Tuesday’s momentum was dictated by some good set of earning reports coming from Goldman Sachs and Lehman Brothers. Stocks shot higher on the these reports but dismissing a higher than expected reading in the core Producer Price Index took some steam out of market.

However, at 2.15 E.T, the Federal Open Market Committee (FOMC) announced it is cutting the fed funds rate and discount rates by 75 basis points. That left the fed funds rate at 2.25% and the discount rate at 2.50%. Market’s immediate response was negative but The Dow Jones industrial Average ended the day with a gain of 420 points. The S&P 500 advanced 4.2%, scoring its biggest one-day percentage move since October 2002.

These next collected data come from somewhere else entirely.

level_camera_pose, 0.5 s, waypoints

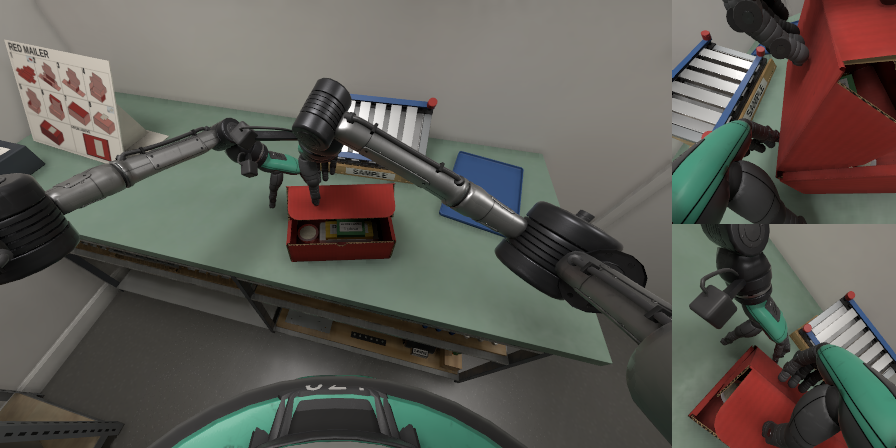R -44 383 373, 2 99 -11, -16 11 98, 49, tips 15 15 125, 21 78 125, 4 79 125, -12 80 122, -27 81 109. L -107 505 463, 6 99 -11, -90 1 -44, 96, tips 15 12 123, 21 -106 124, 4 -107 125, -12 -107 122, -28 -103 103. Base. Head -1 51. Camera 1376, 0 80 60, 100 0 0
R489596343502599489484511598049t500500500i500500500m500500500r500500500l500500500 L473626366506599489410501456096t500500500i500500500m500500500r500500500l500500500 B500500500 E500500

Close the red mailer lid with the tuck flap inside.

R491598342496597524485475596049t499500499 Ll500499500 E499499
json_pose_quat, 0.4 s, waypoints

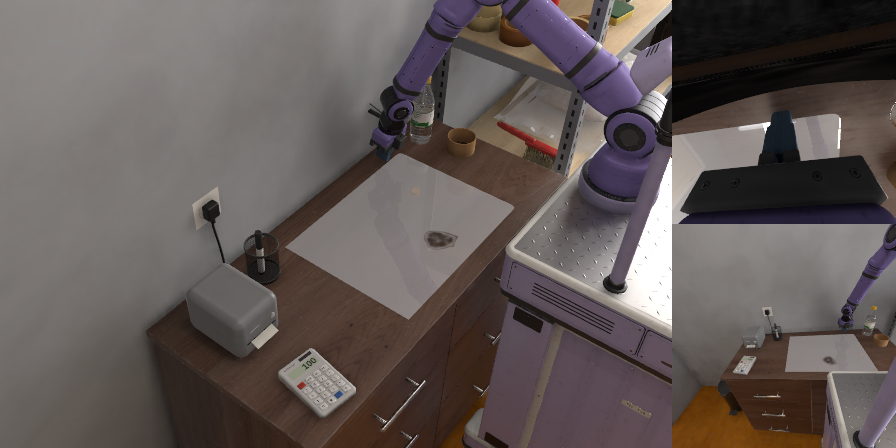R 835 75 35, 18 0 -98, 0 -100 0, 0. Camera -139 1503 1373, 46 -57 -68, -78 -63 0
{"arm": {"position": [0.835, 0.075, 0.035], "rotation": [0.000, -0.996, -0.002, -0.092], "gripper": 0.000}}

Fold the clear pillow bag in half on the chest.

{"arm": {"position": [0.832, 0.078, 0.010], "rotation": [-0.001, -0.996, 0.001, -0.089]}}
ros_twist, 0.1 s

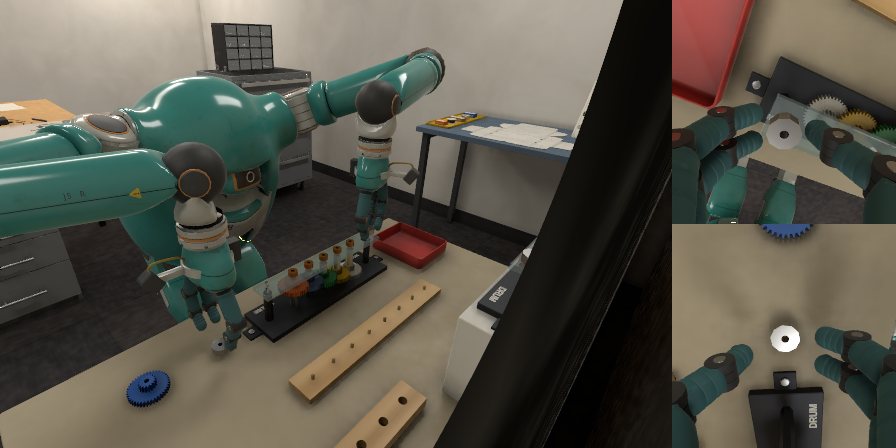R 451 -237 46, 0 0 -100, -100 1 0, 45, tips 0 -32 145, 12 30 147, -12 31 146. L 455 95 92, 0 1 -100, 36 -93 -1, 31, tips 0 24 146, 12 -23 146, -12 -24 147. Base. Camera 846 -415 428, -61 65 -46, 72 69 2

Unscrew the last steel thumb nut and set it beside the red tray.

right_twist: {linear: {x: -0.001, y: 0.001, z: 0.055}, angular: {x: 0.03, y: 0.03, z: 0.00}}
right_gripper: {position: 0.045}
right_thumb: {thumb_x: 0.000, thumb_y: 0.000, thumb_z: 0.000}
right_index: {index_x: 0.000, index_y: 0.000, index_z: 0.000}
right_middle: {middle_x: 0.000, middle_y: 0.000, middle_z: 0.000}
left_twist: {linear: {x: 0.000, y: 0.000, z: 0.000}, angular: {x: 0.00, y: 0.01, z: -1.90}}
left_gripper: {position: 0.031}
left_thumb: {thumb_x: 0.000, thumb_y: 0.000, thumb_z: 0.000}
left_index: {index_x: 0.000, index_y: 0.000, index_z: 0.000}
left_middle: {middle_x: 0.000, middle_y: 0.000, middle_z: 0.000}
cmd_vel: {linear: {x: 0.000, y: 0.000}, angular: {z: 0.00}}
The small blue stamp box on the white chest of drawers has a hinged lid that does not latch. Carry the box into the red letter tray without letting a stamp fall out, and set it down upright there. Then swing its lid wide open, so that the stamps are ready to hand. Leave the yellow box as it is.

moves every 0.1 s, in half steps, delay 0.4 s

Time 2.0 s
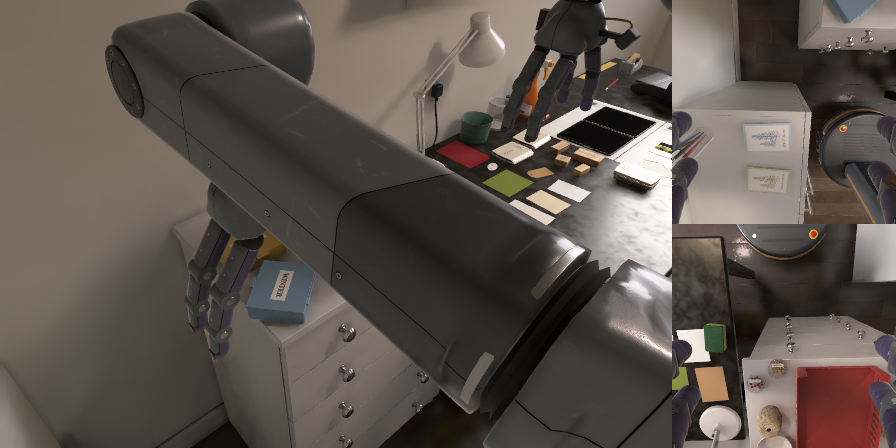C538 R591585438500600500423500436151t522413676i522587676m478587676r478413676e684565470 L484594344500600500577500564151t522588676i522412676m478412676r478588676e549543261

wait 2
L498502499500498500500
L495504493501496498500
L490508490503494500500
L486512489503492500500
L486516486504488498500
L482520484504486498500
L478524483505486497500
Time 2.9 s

Wednesday’s (19 March, 2008) momentum picked up on a good note following a better than expected earning report from Morgan Stanley. The day also got some good related to Freddie Mac and Fannie Mae. The Office of Federal Housing Enterprise Oversight is allowing the two government sponsored enterprises to purchase more home loans.

But in the final couple of hours of trading, weakness in commodity market pushed the indices back to the wall. Gold, crude oil and other metals witnessed drastic slide in prices as dollar strengthened after rate cut by Federal Reserve. The Dow Jones industrial Average ended the day with a loss of 261 points.

Among other economic reports for the week, Industrial production fell 0.5% in February. This was worse than the expected decline of 0.1%. Also, the New York Empire State Index, a regional manufacturing survey, fell to -22.2 from -11.7. This was worse than the expected reading of -7.4. It marks the lowest Empire reading on record since the survey started in 2001.

February Producer Price Index (PPI) excluding food & energy rose 0.5% month-over-month, which was more than the expected rise of 0.2%. Commerce Department reported that February housing starts came in at an annualized rate of 1.065 million, which beat the expected reading of 995,000. However, building permits were 978,000, which missed the expected reading of 1.020 million.

The strengthening dollar weighed on commodities, with oil sliding to $101.54 per barrel, and gold giving up 3.5% to $912.22 per ounce. For the week, both commodities lost around 8%.